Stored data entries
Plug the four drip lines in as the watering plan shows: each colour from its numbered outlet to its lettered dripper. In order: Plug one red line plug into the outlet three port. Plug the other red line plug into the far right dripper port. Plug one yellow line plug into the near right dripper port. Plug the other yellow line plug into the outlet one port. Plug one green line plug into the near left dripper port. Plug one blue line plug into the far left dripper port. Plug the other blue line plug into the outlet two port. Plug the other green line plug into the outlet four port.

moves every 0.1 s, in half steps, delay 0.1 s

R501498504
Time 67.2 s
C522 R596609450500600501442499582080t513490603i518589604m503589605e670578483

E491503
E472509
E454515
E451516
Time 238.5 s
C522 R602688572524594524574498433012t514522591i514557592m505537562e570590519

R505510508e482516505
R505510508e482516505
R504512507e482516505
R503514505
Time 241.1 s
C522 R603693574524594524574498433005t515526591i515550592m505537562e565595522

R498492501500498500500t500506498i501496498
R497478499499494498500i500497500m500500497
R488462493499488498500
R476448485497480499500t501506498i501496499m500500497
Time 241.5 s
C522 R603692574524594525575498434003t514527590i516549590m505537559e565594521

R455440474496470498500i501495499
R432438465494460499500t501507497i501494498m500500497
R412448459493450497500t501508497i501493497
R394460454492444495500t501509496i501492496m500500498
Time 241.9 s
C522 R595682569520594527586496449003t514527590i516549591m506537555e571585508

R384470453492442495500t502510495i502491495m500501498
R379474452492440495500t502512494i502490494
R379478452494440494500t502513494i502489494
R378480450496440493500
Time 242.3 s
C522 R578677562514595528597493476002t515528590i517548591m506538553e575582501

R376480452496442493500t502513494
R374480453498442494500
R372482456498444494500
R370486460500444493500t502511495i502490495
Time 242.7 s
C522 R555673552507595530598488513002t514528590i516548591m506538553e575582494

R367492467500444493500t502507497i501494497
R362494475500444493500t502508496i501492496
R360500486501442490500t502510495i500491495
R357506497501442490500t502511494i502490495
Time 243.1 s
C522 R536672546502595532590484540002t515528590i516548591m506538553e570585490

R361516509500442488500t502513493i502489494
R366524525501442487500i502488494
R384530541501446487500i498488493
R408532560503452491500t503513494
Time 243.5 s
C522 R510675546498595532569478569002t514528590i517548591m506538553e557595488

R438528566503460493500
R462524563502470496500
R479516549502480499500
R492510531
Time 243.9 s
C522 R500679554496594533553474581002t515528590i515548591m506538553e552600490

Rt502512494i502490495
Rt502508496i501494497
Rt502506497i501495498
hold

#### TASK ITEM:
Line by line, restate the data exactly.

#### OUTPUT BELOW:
Plug the four drip lines in as the watering plan shows: each colour from its numbered outlet to its lettered dripper. In order: Plug one red line plug into the outlet three port. Plug the other red line plug into the far right dripper port. Plug one yellow line plug into the near right dripper port. Plug the other yellow line plug into the outlet one port. Plug one green line plug into the near left dripper port. Plug one blue line plug into the far left dripper port. Plug the other blue line plug into the outlet two port. Plug the other green line plug into the outlet four port.

moves every 0.1 s, in half steps, delay 0.1 s

R501498504
Time 67.2 s
C522 R596609450500600501442499582080t513490603i518589604m503589605e670578483

E491503
E472509
E454515
E451516
Time 238.5 s
C522 R602688572524594524574498433012t514522591i514557592m505537562e570590519

R505510508e482516505
R505510508e482516505
R504512507e482516505
R503514505
Time 241.1 s
C522 R603693574524594524574498433005t515526591i515550592m505537562e565595522

R498492501500498500500t500506498i501496498
R497478499499494498500i500497500m500500497
R488462493499488498500
R476448485497480499500t501506498i501496499m500500497
Time 241.5 s
C522 R603692574524594525575498434003t514527590i516549590m505537559e565594521

R455440474496470498500i501495499
R432438465494460499500t501507497i501494498m500500497
R412448459493450497500t501508497i501493497
R394460454492444495500t501509496i501492496m500500498
Time 241.9 s
C522 R595682569520594527586496449003t514527590i516549591m506537555e571585508

R384470453492442495500t502510495i502491495m500501498
R379474452492440495500t502512494i502490494
R379478452494440494500t502513494i502489494
R378480450496440493500
Time 242.3 s
C522 R578677562514595528597493476002t515528590i517548591m506538553e575582501

R376480452496442493500t502513494
R374480453498442494500
R372482456498444494500
R370486460500444493500t502511495i502490495
Time 242.7 s
C522 R555673552507595530598488513002t514528590i516548591m506538553e575582494

R367492467500444493500t502507497i501494497
R362494475500444493500t502508496i501492496
R360500486501442490500t502510495i500491495
R357506497501442490500t502511494i502490495
Time 243.1 s
C522 R536672546502595532590484540002t515528590i516548591m506538553e570585490

R361516509500442488500t502513493i502489494
R366524525501442487500i502488494
R384530541501446487500i498488493
R408532560503452491500t503513494
Time 243.5 s
C522 R510675546498595532569478569002t514528590i517548591m506538553e557595488

R438528566503460493500
R462524563502470496500
R479516549502480499500
R492510531
Time 243.9 s
C522 R500679554496594533553474581002t515528590i515548591m506538553e552600490

Rt502512494i502490495
Rt502508496i501494497
Rt502506497i501495498
hold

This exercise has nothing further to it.